While the president likely knows little about constitutional interpretation, he once again displayed his considerable skill in showmanship. He artfully staged his attack against the background of an event which is, as the president himself loves to say, fake: WrestleMania is entertainment based on the performance of violence, rather than an actual violent fight. This fact, no doubt, would help Trump defend himself, if his tweet in fact precipitates violence against a reporter.

Still, it reveals plainly the nature of the president’s fantasies about what should be done to journalists who oppose him, even if it does not reveal a plan to carry out a physical assault. The video is inspired by the violent control over media critics exercised by authoritarian leaders like Russian President Vladimir Putin (surely one reason Trump so admires him).

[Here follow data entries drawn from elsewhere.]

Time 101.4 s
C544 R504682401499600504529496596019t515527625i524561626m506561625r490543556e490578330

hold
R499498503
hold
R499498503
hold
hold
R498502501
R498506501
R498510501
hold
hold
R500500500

It also exposes the deep hypocrisy of what the president said after the shooting of Majority Whip Rep. Steve Scalise and others mere weeks ago: “We are strongest when we are unified and when we work for the common good,” he said.

Trump has never been a voice for unity. Sunday’s tweet reminds us all too well of the president’s history of calling for violence against those who protested at his campaign rallies. In one instance, he proclaimed that he would “beat the crap” out of a protester. In another, he praised people using physical force at his rallies as “appropriate.” In still another, he spoke glowingly about times when a protester would “be carried out on a stretcher.”

Trump’s defenders will say that such rhetoric was all in the past, or that the video is a distraction, perhaps an amusing parody. Or they will want us to believe what deputy press secretary Sarah Huckabee Sanders said on Thursday: “The president in no way form or fashion has ever promoted or encouraged violence. If anything, quite the contrary.”

Even if Americans were to ignore what Trump said repeatedly during the campaign and give credence to Sanders’ assertion, no one can have confidence that all of the video’s viewers will understand the distinction between the real and the staged, the fantasy and the reality. To protect reporters and the press – which Trump has likened to “the enemy of the people” – news outlets that hold credibility with the president’s most fervent supporters must now show what Kateb called “civil courage” and denounce Trump’s latest outrage.

Let them rise to the defense of their fellow journalists. Let them, as CNN has promised, do their job.The danger to freedom of the press is real, and the danger to democracy is undeniable. We should be weary of those who pretend that Trump’s tweets and the video are all just for show.